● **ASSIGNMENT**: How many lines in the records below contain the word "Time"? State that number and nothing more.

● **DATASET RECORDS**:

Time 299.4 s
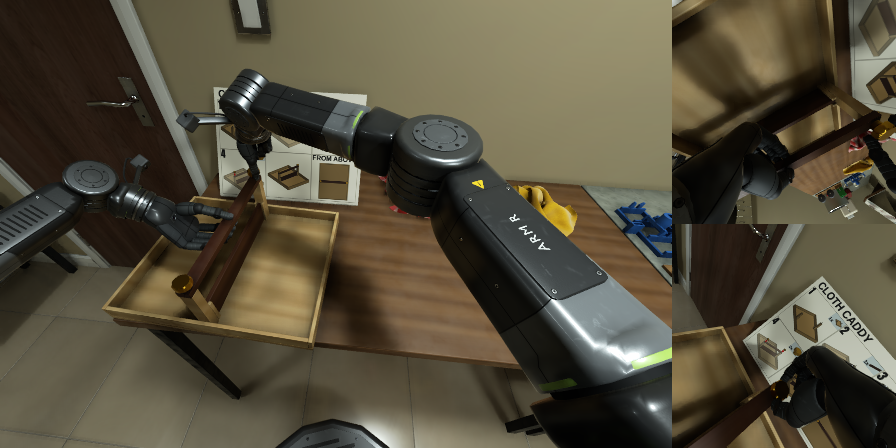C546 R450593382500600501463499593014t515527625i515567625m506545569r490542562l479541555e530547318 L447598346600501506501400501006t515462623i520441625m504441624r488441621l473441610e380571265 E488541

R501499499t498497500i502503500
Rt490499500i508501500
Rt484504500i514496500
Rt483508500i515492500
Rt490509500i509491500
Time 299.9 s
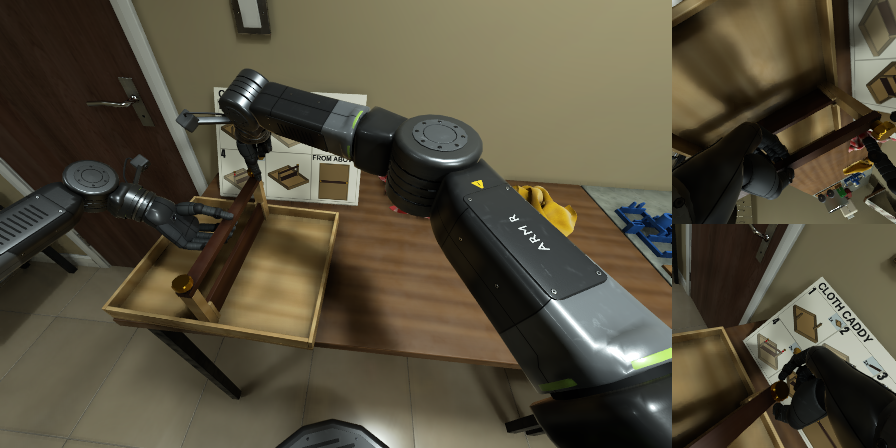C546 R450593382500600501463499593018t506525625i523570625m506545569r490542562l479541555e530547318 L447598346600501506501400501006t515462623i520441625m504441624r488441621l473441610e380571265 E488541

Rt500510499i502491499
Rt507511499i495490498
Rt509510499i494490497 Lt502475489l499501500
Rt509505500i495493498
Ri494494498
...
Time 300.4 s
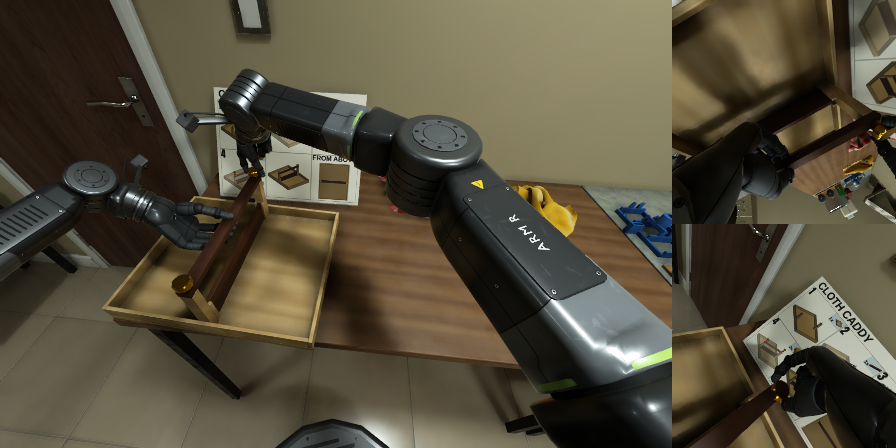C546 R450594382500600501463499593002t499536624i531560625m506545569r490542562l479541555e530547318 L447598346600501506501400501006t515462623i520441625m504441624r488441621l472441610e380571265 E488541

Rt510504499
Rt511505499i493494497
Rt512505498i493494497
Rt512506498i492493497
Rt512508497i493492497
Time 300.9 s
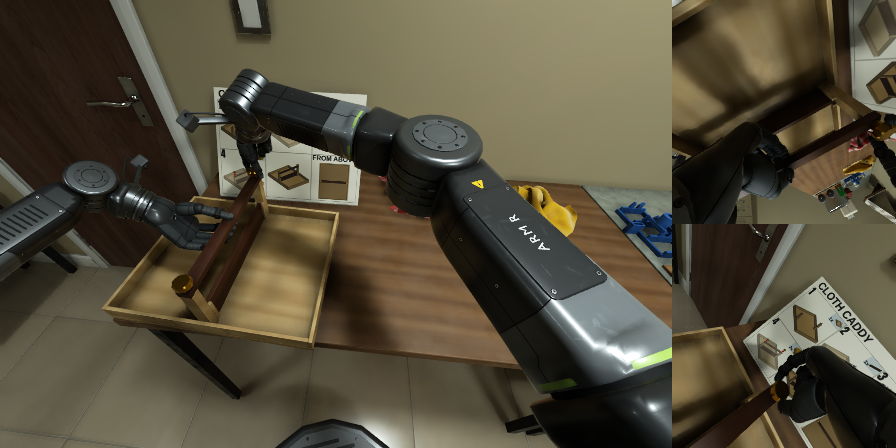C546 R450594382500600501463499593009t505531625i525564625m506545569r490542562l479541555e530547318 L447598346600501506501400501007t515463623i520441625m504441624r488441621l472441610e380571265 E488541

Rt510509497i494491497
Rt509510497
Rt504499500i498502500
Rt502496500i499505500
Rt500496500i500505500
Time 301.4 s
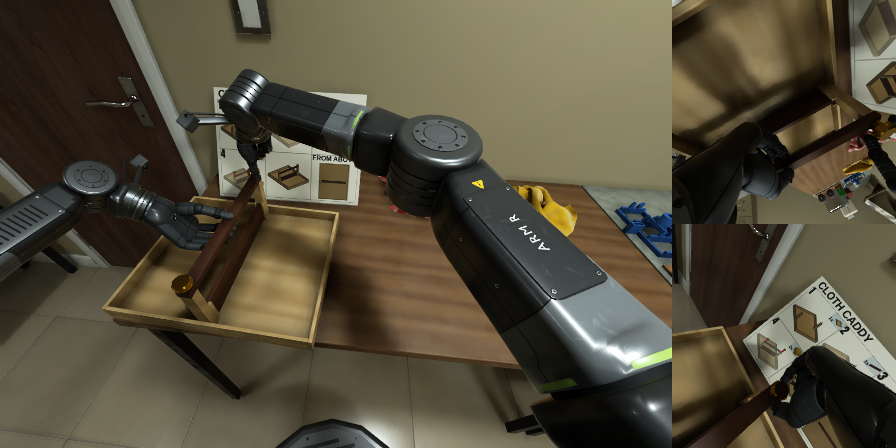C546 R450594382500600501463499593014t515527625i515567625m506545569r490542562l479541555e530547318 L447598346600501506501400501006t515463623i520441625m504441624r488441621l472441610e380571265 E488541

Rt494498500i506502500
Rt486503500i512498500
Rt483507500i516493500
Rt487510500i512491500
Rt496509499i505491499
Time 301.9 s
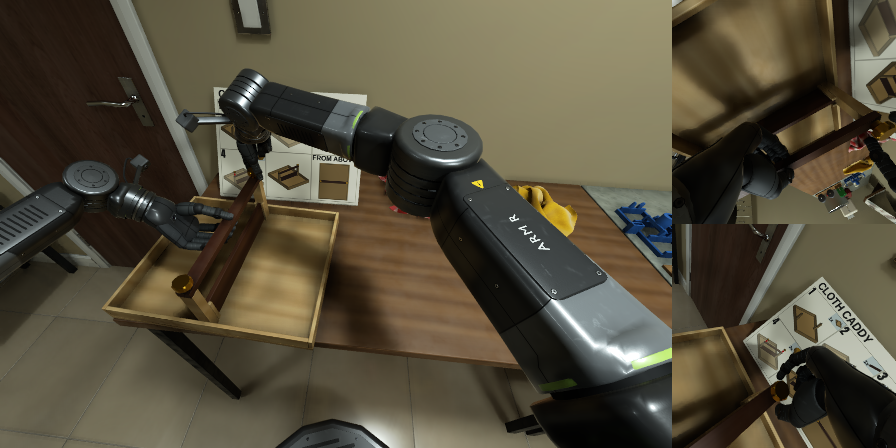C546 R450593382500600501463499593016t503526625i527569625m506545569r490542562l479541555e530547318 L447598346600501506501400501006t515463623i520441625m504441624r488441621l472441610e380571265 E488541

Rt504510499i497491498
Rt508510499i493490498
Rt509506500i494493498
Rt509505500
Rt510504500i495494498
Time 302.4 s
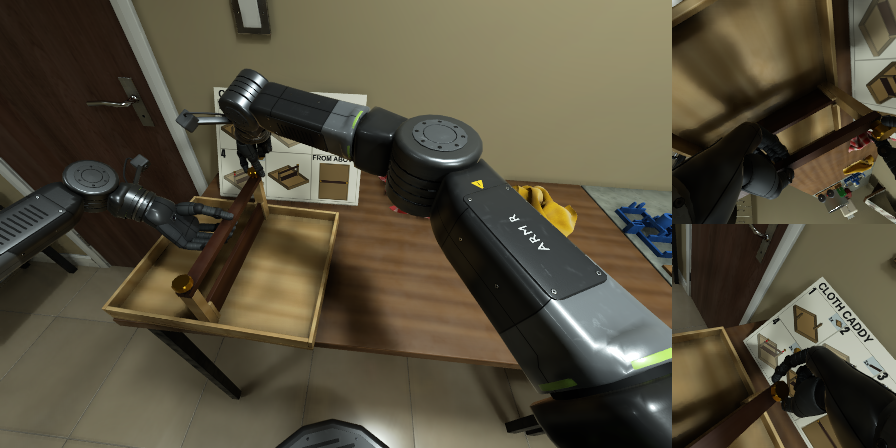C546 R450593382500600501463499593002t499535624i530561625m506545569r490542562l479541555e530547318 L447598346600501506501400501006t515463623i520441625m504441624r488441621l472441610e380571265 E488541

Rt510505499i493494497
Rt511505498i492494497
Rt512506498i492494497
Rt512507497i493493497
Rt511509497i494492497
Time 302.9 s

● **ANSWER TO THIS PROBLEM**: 8